O CFM (Conselho Federal de Medicina) regulamentou o uso do plasma rico em plaquetas (PRP) como tratamento adjuvante para algumas condições osteomusculares. A decisão foi publicada nesta quarta-feira (15) no Diário Oficial da União.

Os médicos poderão utilizar o procedimento em pacientes com osteoartrite de joelho (artrose), discopatia lombar (desgaste ou alterações nos discos da coluna), epicondilite lateral do cotovelo (conhecida como cotovelo de tenista) e reparo meniscal (cirurgia para reparar uma lesão no menisco).

O PRP, ressalta o CFM, não substitui os tratamentos clínicos, de reabilitação, intervencionistas ou cirúrgicos indicados para cada caso.

A técnica consiste na coleta de sangue do próprio paciente, centrifugado para concentrar as plaquetas e os fatores de crescimento envolvidos na reparação dos tecidos. O plasma rico em plaquetas é então injetado na região lesionada, geralmente com anestesia local.

O PRP também é utilizado em procedimentos estéticos, como o chamado “vampire facial”, popularizado pela empresária Kim Kardashian. O CFM, porém, não regulamenta esse uso.

Em reportagem publicada em 2024, a Folha mostrou que clínicas anunciavam o procedimento por valores entre R$ 2.400 e R$ 3.000 por sessão. A Sociedade Brasileira de Dermatologia, porém, afirmava que o PRP só deveria ser empregado em protocolos de pesquisa, sem cobrança dos pacientes.

Procurada, a Anvisa (Agência Nacional de Vigilância Sanitária) diz que a definição das indicações terapêuticas desses procedimentos não é competência da agência. Diz que a decisão cabe aos conselhos profissionais.

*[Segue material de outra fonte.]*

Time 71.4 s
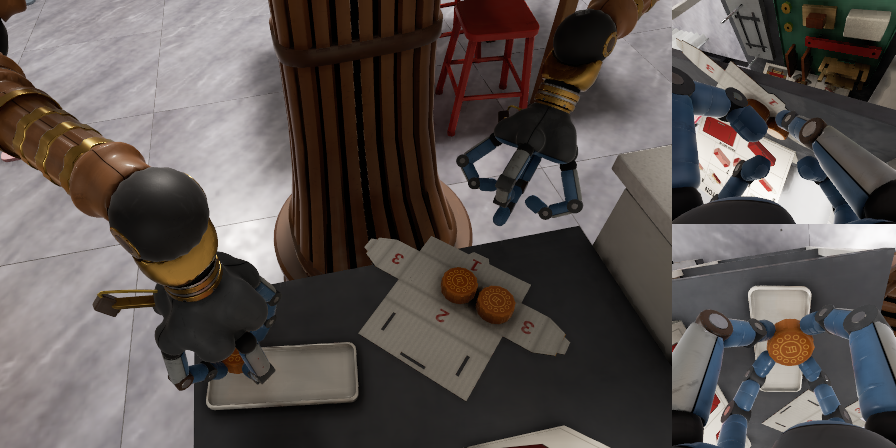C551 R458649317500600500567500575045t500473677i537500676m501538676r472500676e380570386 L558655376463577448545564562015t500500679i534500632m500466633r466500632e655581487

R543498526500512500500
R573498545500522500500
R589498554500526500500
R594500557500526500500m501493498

“Cabe aos conselhos definir quais profissionais estão habilitados a indicar, prescrever, executar e acompanhar procedimentos terapêuticos, bem como estabelecer as indicações clínicas autorizadas para sua utilização”, diz a agência, em nota.

Em nota técnica publicada em 2024, a Anvisa informou que os conselhos federais de Odontologia e Enfermagem autorizavam o uso do PRP em procedimentos odontológicos e estéticos, respectivamente, enquanto, na época, o CFM classificava a técnica como experimental e restringia sua utilização à pesquisa clínica.

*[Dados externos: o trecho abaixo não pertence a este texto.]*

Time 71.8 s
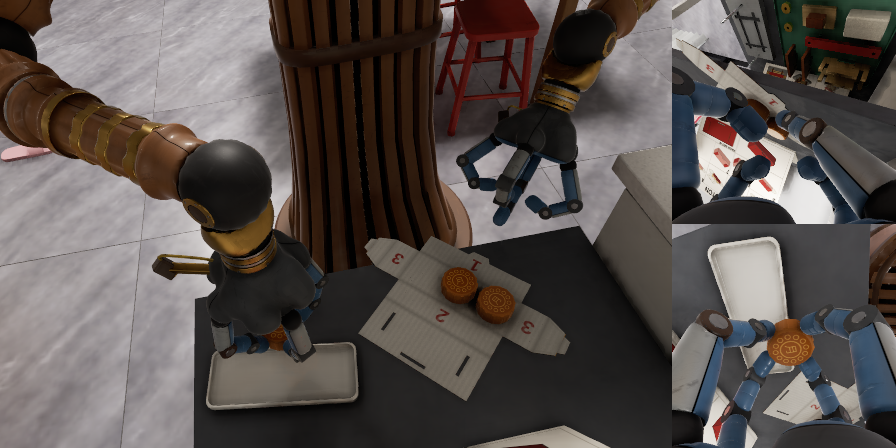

Francisco Cardoso, vice-corregedor do CFM e relator da resolução, diz que o PRP regulamentado para condições osteomusculares pode ajudar pacientes com dor crônica e postergar ou evitar que uma pessoa idosa precise passar por uma cirurgia de joelho, por exemplo.

“O plasma rico em plaquetas é uma arma muito importante, que já é usada em vários outros países e o CFM agora acolhe, adota e valida perante os médicos”, diz.

O médico explica que, antes, o procedimento era realizado apenas de forma experimental e que, com a regulamentação, a tendência é que mais hospitais e serviços especializados passem a oferecer aos pacientes.

“O PRP não é um produto comercializável, não é um produto feito pela indústria farmacêutica, é um produto derivado do próprio sangue do paciente. Então, serviços de ortopedia ou de medicina com os equipamentos necessários vão colher o sangue do paciente, preparar o PRP a partir do sangue do paciente e usar o PRP no paciente”, afirma.

A resolução determina que o PRP seja preparado exclusivamente com o sangue do próprio paciente, proibindo o uso de material obtido de outra pessoa. Também veda a divulgação do procedimento como promessa de cura, garantia de resultado ou substituto de uma cirurgia quando ela for indicada.

A ideia, segundo Cardoso, é que a população tenha amplo acesso a esse tipo de tratamento. Para ele, o procedimento poderá reduzir o impacto do envelhecimento sobre o sistema de saúde.